Just a few years ago, a strange signal was received from the plane of the Milky Way.

It was something astronomers had never seen before, pulsing with a radio beat too slow to fit any known astronomical object.

It may have just come and gone as a one-off anomaly.

But then they found another one.

And another.

To date, around a dozen of these long-period radio transients (LPTs) have been detected from diverse corners of the galaxy, leaving scientists baffled.

Now, a team led by astronomer Kovi Rose of the University of Sydney in Australia thinks they may finally have found their Rosetta Stone, the object that could help them interpret at least some of these weird, pulsating objects.

In the direction of the galaxy's inner regions, the researchers traced an LPT signal directly to a magnetic cataclysmic variable star – a strongly magnetized white dwarf cannibalizing its companion and belching periodic radiation.

"Long-period radio transients have puzzled astronomers for years," Rose says.

"We've only found about a dozen, and their origins have been unclear. Now, we've been able to show that the source for one of these transients comes from a white dwarf actively pulling material from a companion star."

The mystery of the LPTs, first detailed in a 2022 paper, reared its head again after astronomers found something in the plane of the Milky Way pulsing in a weird way.

Every 18.18 minutes, the brightness of an object named GLEAM-X J162759.5−523504.3 increased for 30 to 60 seconds, temporarily making it one of the brightest objects in the low-frequency radio sky.

Then it stopped.

But it wasn't long before astronomers found more – showing that, whatever this strange object was, it wasn't just a one-off weirdness.

As the population grew, astronomers began to piece together possible explanations.

Some observations pointed to highly magnetized white dwarfs, while others hinted that at least some LPTs might arise in binary systems, where a white dwarf interacts with a companion star.

A major breakthrough came in 2025, when one LPT signal, named ILT J1101+5521, was traced to a binary star consisting of a red dwarf and a white dwarf, orbiting so closely together that their magnetic fields repeatedly clashed, sending out periodic bursts of radio waves.

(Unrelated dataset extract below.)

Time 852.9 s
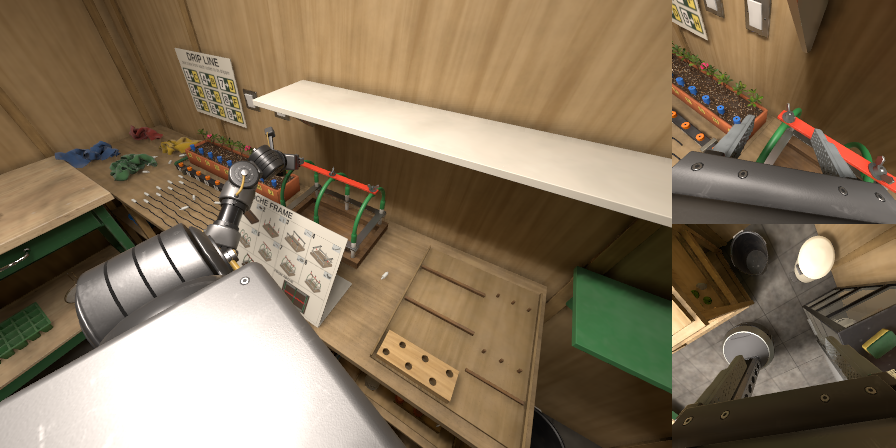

The picture grew even more complicated when astronomers discovered that one LPT, ASKAP J1832-0911, also emitted X-rays, suggesting energetic processes beyond radio emission alone.

But no single object seemed capable of tying all the clues together.

And that's what makes this new discovery so intriguing. Its name is ASKAP J1745-5051, and it's the first object to unite many of the puzzle pieces previously observed in other LPTs.

That includes both radio and X-ray emission, a white dwarf and a binary companion, strong magnetic activity, orbital motion, and accretion – the gravitational transfer of material onto the white dwarf.

"Some similar objects had been linked to binary systems before, but this is the first one where we can clearly see both stars and the accretion process in action," says astrophysicist Tara Murphy of the University of Sydney and the ARC Center of Excellence for Gravitational Wave Discovery (OzGrav).

The discovery was made using CSIRO's ASKAP radio telescope in Wajarri Yamaji Country in Western Australia – one of the world's most sensitive facilities.

Because the system is such a chaos gremlin, it's impossible to tell exactly how far away it is. The best estimates place it between around 1,300 and 30,000 light-years away.

But the data were detailed enough that the researchers could figure out what kind of object it is.

ASKAP observations show a system that flares in radio waves every 81 minutes (1.35 hours), accompanied by matching periodic X-ray emission detected by NASA's Swift observatory and the Einstein Probe X-ray Telescope.

Optical observations obtained using the Southern Astrophysical Research (SOAR) Telescope showed a white dwarf binary at the emission's location in the sky, with spectra revealing a clear orbital period of about 81 minutes – closely matching the period of the radio and X-ray bursts.

These observations reveal that the object is a magnetic cataclysmic variable. Every orbit, the white dwarf pulls material from its red dwarf companion star, which is funneled by the white dwarf's magnetic field onto its surface.

As the material crashes onto the white dwarf, it heats to millions of degrees and emits high-energy radiation – that's the source of the X-ray signal.

Related: Mystery Signals May Be Coming From One of The Rarest Stars in The Galaxy

Meanwhile, gas accelerated by the two stars' clashing magnetic fields appears to produce the radio signal, similar to the mechanism proposed for ILT J1101+5521.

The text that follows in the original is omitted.